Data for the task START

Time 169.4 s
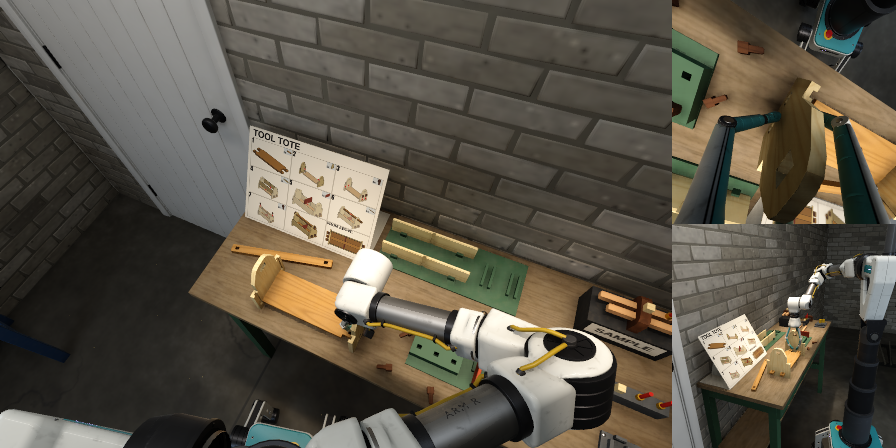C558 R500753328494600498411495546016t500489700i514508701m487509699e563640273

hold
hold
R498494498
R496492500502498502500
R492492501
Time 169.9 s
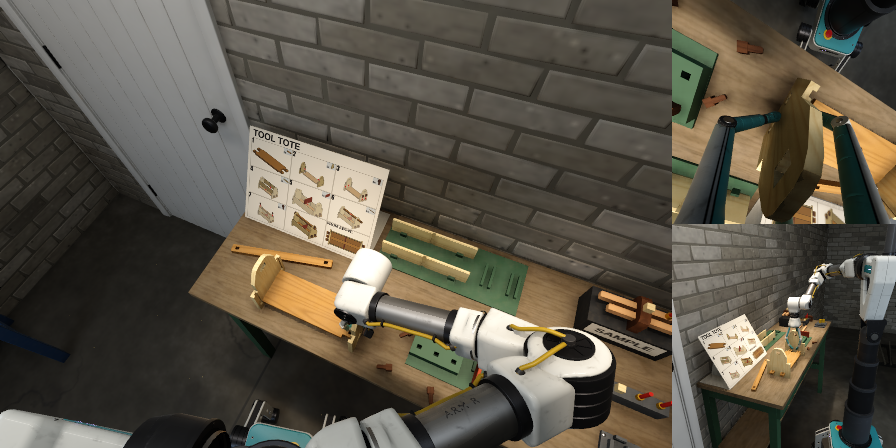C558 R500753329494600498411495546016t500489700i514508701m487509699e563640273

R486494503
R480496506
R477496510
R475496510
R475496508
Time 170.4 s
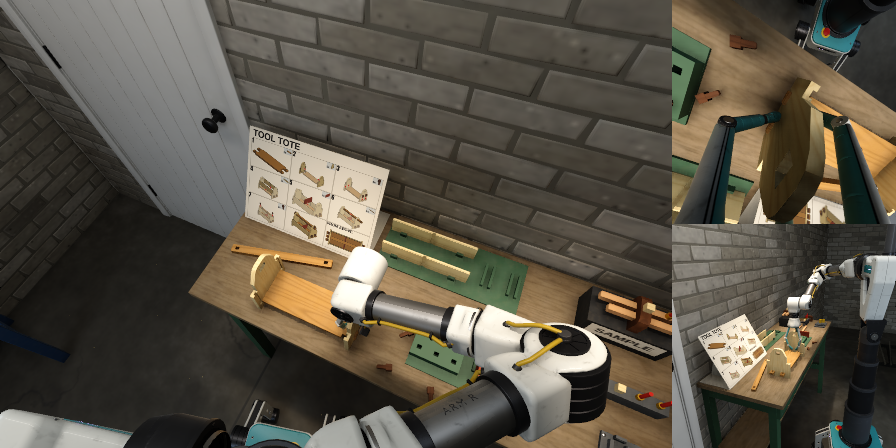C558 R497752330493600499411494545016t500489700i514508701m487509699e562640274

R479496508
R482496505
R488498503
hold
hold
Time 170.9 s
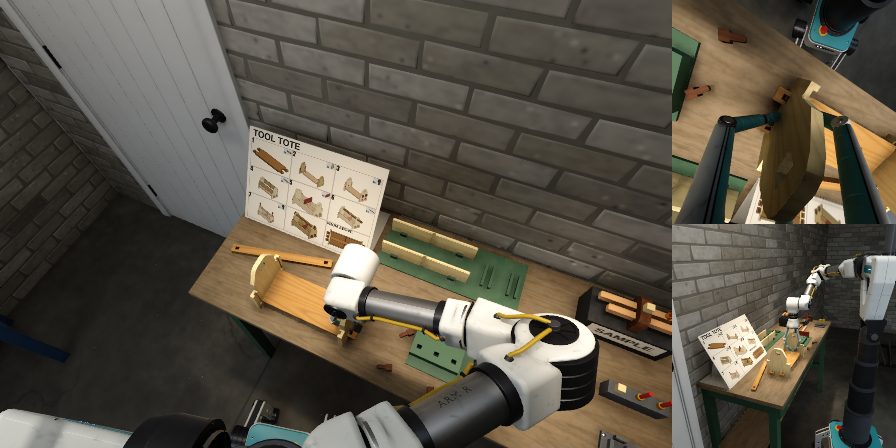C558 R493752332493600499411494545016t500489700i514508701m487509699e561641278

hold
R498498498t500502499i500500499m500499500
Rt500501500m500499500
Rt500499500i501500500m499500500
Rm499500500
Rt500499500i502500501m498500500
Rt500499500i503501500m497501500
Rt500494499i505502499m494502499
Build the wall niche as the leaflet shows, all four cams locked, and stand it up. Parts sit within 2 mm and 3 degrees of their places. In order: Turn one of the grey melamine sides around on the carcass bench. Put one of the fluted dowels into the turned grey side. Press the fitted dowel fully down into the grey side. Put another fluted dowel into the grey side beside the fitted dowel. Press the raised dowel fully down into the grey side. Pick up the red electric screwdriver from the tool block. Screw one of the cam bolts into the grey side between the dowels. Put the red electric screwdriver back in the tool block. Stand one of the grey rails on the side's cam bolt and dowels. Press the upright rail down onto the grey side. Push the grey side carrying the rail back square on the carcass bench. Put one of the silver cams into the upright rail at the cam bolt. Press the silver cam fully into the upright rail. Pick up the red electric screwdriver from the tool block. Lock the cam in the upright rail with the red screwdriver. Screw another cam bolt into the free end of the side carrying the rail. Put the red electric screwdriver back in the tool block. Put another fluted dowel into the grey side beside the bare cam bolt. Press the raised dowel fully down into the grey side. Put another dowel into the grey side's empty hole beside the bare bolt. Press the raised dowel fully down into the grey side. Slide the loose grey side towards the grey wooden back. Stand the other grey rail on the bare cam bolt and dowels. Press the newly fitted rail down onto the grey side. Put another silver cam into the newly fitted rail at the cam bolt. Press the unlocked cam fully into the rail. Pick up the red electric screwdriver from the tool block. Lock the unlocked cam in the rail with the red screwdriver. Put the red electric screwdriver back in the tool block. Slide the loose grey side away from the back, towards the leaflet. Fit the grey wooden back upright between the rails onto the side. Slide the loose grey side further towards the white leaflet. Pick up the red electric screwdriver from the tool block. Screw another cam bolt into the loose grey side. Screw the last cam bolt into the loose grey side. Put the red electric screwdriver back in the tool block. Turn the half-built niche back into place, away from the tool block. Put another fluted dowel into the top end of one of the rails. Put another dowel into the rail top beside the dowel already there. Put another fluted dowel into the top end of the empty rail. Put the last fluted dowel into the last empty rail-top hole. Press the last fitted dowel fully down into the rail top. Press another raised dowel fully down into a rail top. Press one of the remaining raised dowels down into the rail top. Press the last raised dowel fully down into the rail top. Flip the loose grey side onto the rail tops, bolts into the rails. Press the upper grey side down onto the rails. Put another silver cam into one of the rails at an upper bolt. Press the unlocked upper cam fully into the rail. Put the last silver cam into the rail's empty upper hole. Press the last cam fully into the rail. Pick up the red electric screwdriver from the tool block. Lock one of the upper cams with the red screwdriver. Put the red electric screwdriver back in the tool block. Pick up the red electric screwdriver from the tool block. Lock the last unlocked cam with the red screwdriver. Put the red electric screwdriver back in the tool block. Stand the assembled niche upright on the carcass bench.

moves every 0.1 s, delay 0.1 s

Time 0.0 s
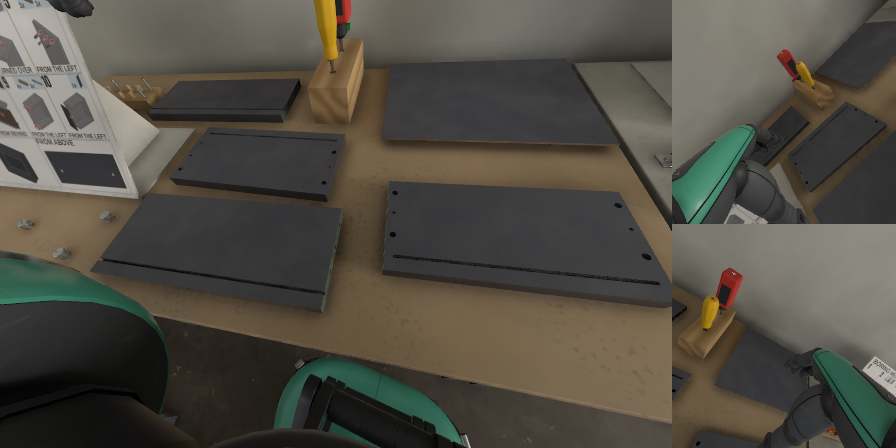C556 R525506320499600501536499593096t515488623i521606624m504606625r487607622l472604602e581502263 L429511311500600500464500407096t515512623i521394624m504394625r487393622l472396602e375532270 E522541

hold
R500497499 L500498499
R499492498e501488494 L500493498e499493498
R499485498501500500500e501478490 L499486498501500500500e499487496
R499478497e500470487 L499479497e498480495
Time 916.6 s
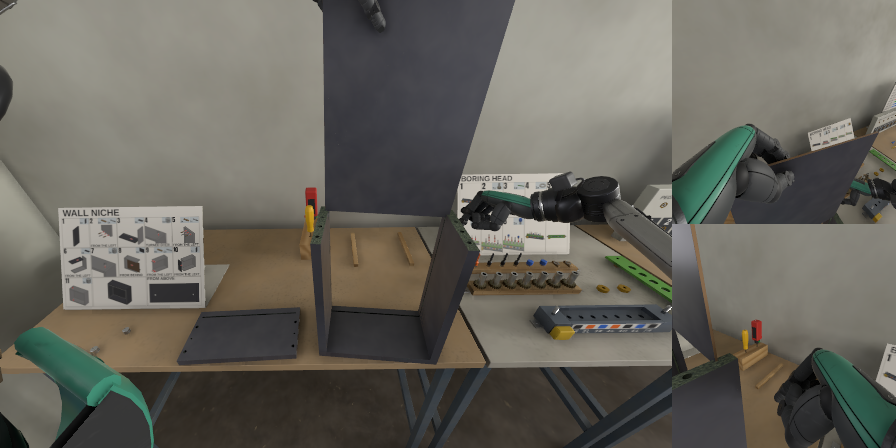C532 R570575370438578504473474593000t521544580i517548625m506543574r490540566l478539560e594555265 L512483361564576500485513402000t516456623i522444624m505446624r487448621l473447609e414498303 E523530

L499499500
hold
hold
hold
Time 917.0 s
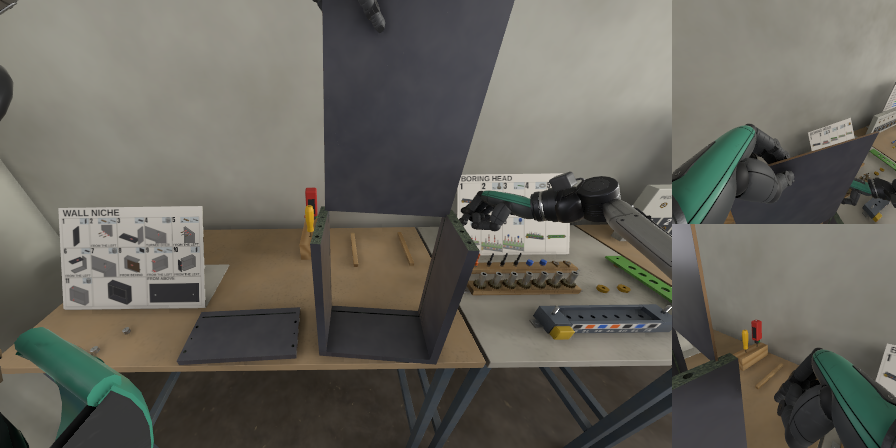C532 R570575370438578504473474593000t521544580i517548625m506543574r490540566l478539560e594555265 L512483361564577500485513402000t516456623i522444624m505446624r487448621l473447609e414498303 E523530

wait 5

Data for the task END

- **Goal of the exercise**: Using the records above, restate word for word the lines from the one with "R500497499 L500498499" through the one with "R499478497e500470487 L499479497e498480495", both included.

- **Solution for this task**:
R500497499 L500498499
R499492498e501488494 L500493498e499493498
R499485498501500500500e501478490 L499486498501500500500e499487496
R499478497e500470487 L499479497e498480495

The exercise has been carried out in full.